Figure 1. Targeted Disruption of the BDNF Locus.

(A) Schematic showing the portion of the BDNF prohormone that is deleted and replaced by the phosphoglycerate kinase (PGK)–neo selectable marker in the BDNPO^neo mutant. The signal sequence (SS), pro, and mature regions are indicated by closed, hatched, and closed bars, respectively. The two arrowheads indicate the limits of the deletion. The Cs and lines indicate the positions of cysteine residues and disulfide bonds in the mature portion of BDNF, as predicted from the structure of NGF (McDonald et al., 1991).

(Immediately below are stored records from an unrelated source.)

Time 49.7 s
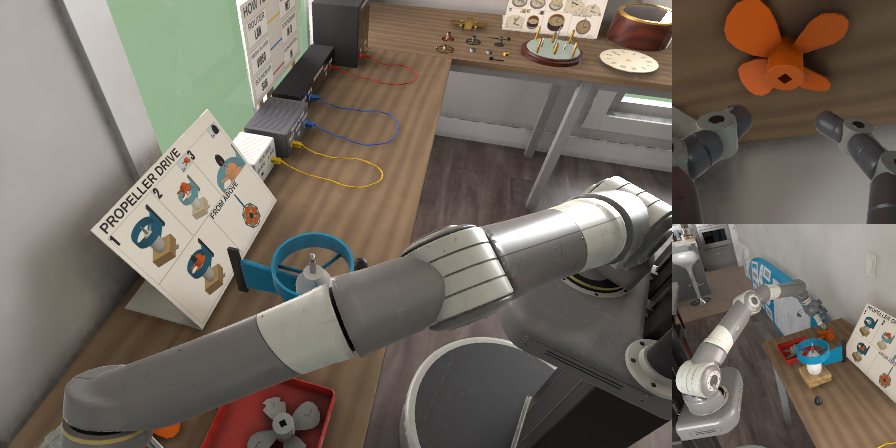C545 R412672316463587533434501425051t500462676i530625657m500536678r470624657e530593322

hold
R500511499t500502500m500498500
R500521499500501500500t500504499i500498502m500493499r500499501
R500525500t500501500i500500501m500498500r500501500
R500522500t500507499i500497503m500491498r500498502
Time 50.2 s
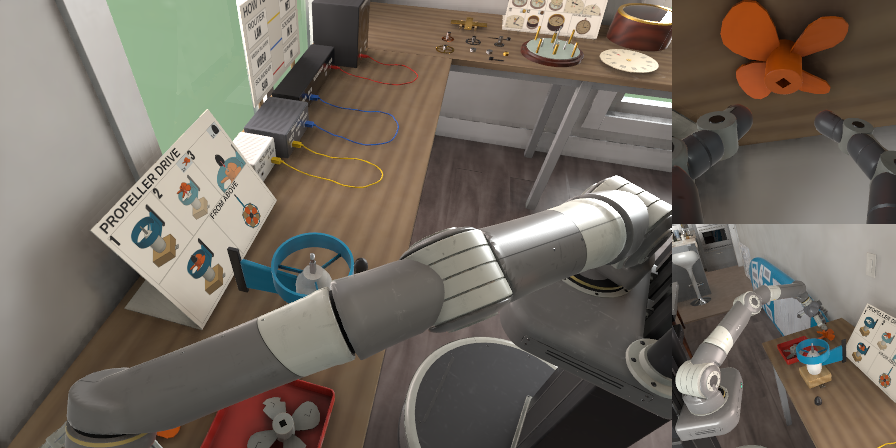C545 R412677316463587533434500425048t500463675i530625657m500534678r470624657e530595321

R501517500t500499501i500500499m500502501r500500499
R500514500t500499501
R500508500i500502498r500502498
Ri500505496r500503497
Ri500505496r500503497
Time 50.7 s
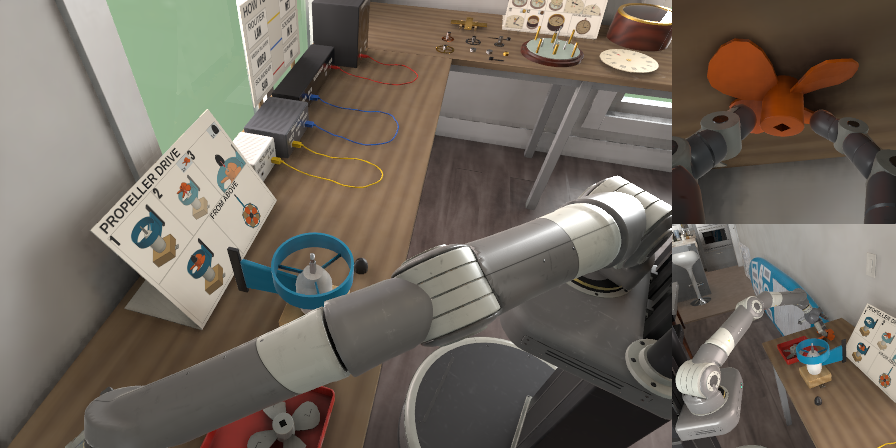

(B) Schematic showing the strategy used to disrupt the BDNF gene. The thin horizontal lines represent murine genomic DNA. The exon encoding BDNF is indicated by a box. The portion of the exon replaced by the PGK–neo cassette (arrow indicates direction of transcription) is indicated by broken lines. The targeting construct is shown as linearized for transfection with the thymidine kinase gene used for negative selection (open box labeled MCITK; arrow indicates direction of transcription) and pBluescript KS vector (open box labeled pBSKS). The probe used for Southern blot analysis is indicated by the closed bar. Arrows above the schematic of the mutated BDNF gene show the approximate positions of oligonucleotide primers used for polymerase chain reaction. Restriction site abbreviations: R, EcoRl; Sa, Sacl; Ap. Apal; Bg, Bglll; S, Sall.

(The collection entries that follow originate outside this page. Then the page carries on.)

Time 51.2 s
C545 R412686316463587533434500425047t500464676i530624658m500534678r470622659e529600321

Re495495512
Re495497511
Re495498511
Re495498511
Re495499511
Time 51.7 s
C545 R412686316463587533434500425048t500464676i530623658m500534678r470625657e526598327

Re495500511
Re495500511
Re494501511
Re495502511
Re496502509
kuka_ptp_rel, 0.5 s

(C) Southern blot analysis. The probe was derived from sequences outside the targeting construct (see [B]). A single restriction fragment of the size expected to result from introduction of an EcoRl restriction site into the BDNF locus by homologous recombination with the targeting construct is detected in mice homozygous for both mutant alleles (1.7 kb in mutants, 15.5 kb in wild type). EcoRl digested genomic DNA samples from mice homozygous for BDNP^neo1 (lanes 1 and 2) wild type (lanes 3 and 4) and BDNF^neo2 (lanes 5 and 6).